Questions and Answers: Body, Soul, and Spirit?

 •  2 min. read  •  grade level: 7
 
QUESTION: What about body, soul and spirit? Please distinguish.
ANSWER: The divine order in Scripture is "spirit and soul and body" (1 Thess. 5:23). These comprise man's whole being. Soul is used often for man as a whole, both in the Old Testament and the New. "The sons of Joseph, which were born him in Egypt, were two souls: all the souls of the house of Jacob, which came into Egypt, were threescore and ten" (Gen. 46:27). In the ship with Paul there were "two hundred threescore and sixteen souls" (Acts 27:37).

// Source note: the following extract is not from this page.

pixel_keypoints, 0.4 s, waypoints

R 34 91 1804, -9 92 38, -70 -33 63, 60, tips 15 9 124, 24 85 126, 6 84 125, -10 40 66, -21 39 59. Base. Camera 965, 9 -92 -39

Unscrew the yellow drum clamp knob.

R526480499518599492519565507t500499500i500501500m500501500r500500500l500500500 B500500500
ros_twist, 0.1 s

Man's soul and spirit are from God's in-breathing, as distinct from the body which He formed from the dust of the ground, and he is therefore immortal—he exists forever. "The Lord God formed man of the dust of the ground, and breathed into his nostrils the breath of life; and man became a living soul" (Gen. 2:7). We never read of a mortal soul, but we do of a "mortal body." Scripture clearly distinguishes between soul and spirit; the Word, as the sharp sword of the Spirit, only can separate them. "For the word of God is quick, and powerful, and sharper than any two-edged sword, piercing even to the dividing asunder of soul and spirit, and of the joints and marrow, and is a discerner of the thoughts and intents of the heart" (Heb. 4:12).
Spirit and soul in man are alike undying. "The spirit shall return unto God who gave it," and "fear not them which kill the body, but are not able to kill the soul." Beasts have life, or souls of an inferior order but they are part of their organization. (See Genesis 1:30, margin, and chapter 7:22.)

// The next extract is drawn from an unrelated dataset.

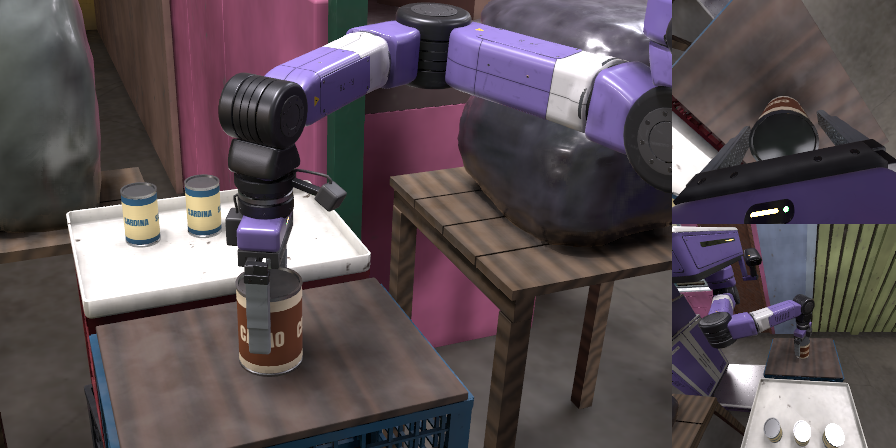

The soul is generally spoken of as the seat of the affections, but this faculty is possessed by brutes in measure, in an inferior character. "The spirit," as another has said, "is that which is most excellent in our moral being, that by which we are placed in relationship with God, and distinguished from the brutes.”
“What man knoweth the things of a man, save the spirit of man which is in him?" (1 Car. 2:11). "The Spirit itself beareth witness with our spirit, that we are the children of God" (Rom. 8:16).